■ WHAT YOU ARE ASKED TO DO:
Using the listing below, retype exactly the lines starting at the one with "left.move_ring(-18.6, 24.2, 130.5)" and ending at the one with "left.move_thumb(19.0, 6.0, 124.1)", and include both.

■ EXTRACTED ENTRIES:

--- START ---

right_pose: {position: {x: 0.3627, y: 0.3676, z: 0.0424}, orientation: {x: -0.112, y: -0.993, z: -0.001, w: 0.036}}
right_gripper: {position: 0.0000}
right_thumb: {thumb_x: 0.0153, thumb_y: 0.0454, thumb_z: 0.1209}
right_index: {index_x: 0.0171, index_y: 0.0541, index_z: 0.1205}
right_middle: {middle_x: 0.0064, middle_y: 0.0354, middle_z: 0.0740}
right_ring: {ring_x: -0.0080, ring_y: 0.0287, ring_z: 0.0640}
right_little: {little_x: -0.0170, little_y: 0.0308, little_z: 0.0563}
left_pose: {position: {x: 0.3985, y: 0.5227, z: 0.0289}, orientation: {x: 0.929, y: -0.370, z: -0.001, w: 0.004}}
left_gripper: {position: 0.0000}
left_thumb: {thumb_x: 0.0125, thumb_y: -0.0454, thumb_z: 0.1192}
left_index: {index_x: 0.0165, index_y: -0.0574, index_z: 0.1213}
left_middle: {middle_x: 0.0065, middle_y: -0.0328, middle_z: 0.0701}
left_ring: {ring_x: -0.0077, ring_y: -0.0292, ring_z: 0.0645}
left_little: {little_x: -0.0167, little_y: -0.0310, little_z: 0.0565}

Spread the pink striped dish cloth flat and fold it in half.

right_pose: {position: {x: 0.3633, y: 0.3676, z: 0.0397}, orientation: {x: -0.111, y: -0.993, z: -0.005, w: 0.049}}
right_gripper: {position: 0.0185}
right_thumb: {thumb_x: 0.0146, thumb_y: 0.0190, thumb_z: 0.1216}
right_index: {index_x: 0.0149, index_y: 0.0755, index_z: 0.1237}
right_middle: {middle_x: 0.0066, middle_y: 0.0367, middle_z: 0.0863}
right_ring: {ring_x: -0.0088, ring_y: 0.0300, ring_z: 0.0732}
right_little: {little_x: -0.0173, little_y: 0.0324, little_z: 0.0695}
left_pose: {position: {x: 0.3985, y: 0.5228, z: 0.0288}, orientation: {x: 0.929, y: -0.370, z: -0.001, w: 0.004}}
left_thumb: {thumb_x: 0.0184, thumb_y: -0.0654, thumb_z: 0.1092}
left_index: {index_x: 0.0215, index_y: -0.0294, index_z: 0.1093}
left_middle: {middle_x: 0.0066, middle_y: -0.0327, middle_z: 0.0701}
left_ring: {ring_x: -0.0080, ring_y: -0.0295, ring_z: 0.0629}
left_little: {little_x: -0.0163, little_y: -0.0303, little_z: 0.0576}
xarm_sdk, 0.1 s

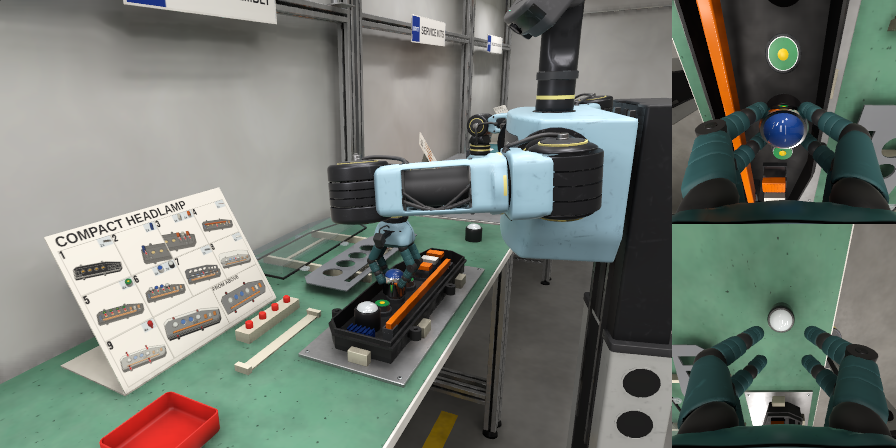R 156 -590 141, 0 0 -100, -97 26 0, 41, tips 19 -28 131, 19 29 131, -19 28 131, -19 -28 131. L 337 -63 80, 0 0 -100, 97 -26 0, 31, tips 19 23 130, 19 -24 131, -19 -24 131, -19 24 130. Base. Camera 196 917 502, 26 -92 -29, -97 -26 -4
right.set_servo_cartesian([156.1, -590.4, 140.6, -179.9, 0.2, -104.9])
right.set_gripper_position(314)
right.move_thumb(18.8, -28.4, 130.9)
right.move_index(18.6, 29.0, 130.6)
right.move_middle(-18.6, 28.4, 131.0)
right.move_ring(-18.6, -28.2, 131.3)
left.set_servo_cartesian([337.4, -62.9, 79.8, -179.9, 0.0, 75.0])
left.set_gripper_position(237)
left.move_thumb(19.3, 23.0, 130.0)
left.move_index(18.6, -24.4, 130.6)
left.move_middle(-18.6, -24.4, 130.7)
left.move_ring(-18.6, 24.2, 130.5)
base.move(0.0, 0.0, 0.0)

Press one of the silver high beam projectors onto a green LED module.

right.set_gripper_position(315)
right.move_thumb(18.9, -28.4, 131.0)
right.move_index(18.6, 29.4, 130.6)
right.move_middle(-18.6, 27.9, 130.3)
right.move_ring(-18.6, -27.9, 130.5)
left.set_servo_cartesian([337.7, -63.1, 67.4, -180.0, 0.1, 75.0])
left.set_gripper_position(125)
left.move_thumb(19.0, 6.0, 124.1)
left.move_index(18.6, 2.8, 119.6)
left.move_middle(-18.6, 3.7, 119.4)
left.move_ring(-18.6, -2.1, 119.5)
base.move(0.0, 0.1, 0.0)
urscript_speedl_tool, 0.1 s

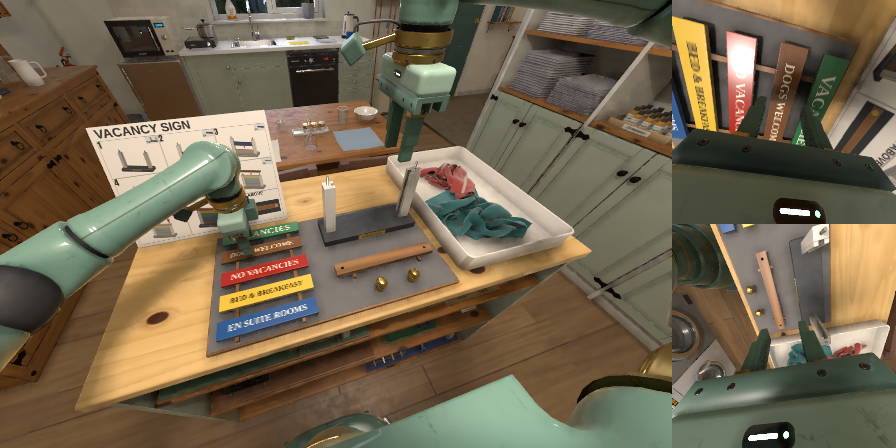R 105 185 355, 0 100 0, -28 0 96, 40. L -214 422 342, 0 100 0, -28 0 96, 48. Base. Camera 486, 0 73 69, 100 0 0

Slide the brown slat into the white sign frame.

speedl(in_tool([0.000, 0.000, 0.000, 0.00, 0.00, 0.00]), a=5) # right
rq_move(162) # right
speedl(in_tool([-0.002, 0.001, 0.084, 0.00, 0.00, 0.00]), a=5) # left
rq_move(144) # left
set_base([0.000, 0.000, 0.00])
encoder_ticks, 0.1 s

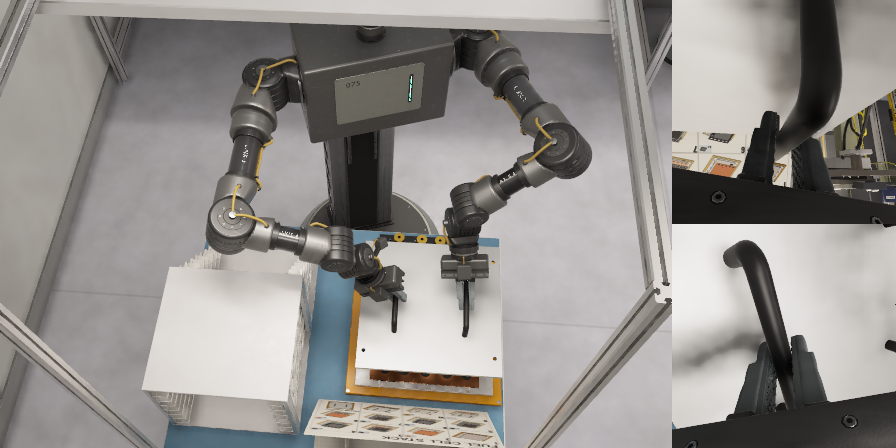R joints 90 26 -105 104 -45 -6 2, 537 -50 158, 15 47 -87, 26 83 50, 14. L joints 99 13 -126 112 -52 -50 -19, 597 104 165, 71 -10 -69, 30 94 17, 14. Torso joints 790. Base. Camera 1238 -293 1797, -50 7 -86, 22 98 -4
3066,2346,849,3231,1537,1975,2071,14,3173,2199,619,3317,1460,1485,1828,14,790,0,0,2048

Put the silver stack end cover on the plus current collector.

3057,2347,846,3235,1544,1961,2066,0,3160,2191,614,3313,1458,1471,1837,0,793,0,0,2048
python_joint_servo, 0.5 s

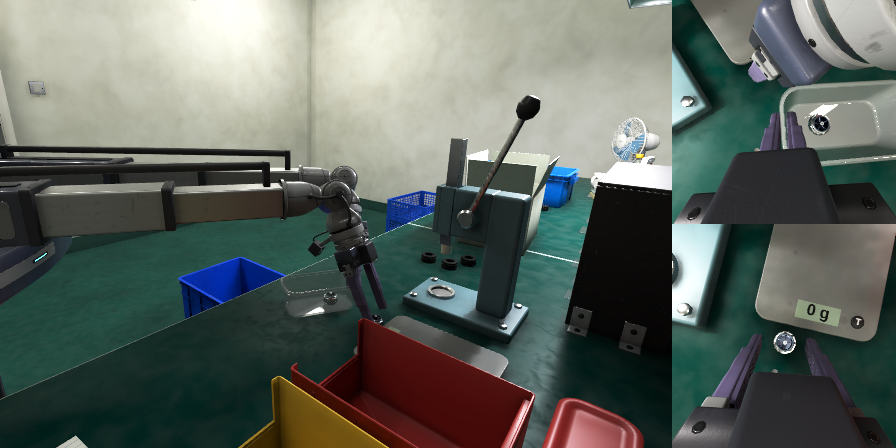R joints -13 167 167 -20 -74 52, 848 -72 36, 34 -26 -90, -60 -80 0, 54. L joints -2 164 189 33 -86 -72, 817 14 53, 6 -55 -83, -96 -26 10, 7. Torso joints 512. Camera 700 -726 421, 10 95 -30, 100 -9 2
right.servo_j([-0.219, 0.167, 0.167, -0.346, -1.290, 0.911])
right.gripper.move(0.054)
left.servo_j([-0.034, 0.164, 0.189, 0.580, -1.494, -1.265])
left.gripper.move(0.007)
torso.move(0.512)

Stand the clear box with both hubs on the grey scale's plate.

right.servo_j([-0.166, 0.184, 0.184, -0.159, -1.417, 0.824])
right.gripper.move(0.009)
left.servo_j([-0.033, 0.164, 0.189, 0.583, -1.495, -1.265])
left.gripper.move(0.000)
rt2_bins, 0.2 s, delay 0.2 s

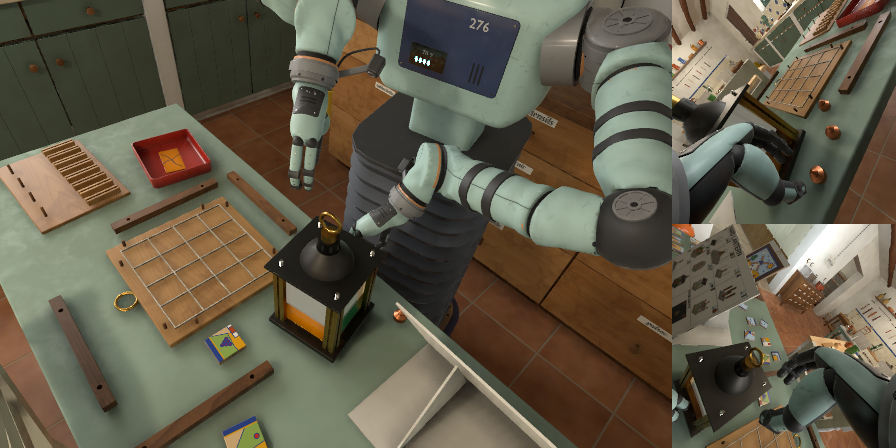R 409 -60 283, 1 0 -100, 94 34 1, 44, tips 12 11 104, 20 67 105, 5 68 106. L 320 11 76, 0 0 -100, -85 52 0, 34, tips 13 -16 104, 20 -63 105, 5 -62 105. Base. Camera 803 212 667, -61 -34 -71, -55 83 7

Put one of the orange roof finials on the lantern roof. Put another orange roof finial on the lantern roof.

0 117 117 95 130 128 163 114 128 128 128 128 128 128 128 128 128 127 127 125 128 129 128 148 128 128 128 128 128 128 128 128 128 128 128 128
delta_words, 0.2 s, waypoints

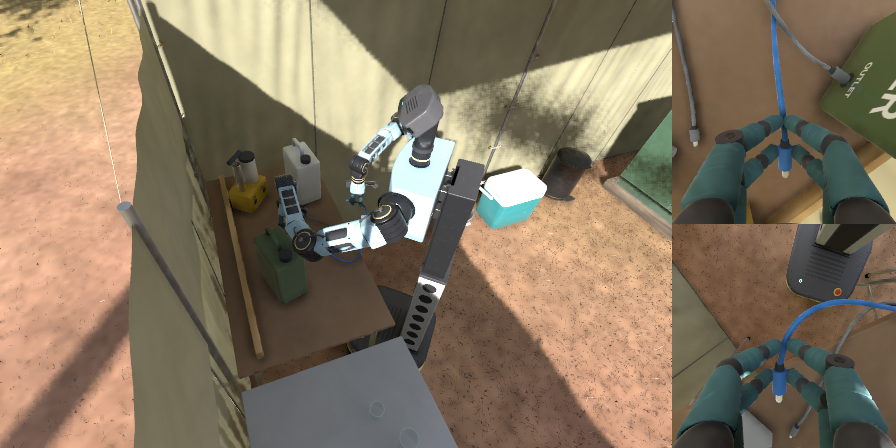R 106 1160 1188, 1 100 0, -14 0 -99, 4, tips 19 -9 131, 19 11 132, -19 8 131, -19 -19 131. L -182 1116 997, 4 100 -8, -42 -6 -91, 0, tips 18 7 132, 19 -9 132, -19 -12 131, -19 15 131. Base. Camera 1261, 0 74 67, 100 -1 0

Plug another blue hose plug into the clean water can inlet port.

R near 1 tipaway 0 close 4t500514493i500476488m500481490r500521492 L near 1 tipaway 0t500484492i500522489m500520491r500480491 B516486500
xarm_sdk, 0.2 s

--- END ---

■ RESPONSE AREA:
left.move_ring(-18.6, 24.2, 130.5)
base.move(0.0, 0.0, 0.0)

Press one of the silver high beam projectors onto a green LED module.

right.set_gripper_position(315)
right.move_thumb(18.9, -28.4, 131.0)
right.move_index(18.6, 29.4, 130.6)
right.move_middle(-18.6, 27.9, 130.3)
right.move_ring(-18.6, -27.9, 130.5)
left.set_servo_cartesian([337.7, -63.1, 67.4, -180.0, 0.1, 75.0])
left.set_gripper_position(125)
left.move_thumb(19.0, 6.0, 124.1)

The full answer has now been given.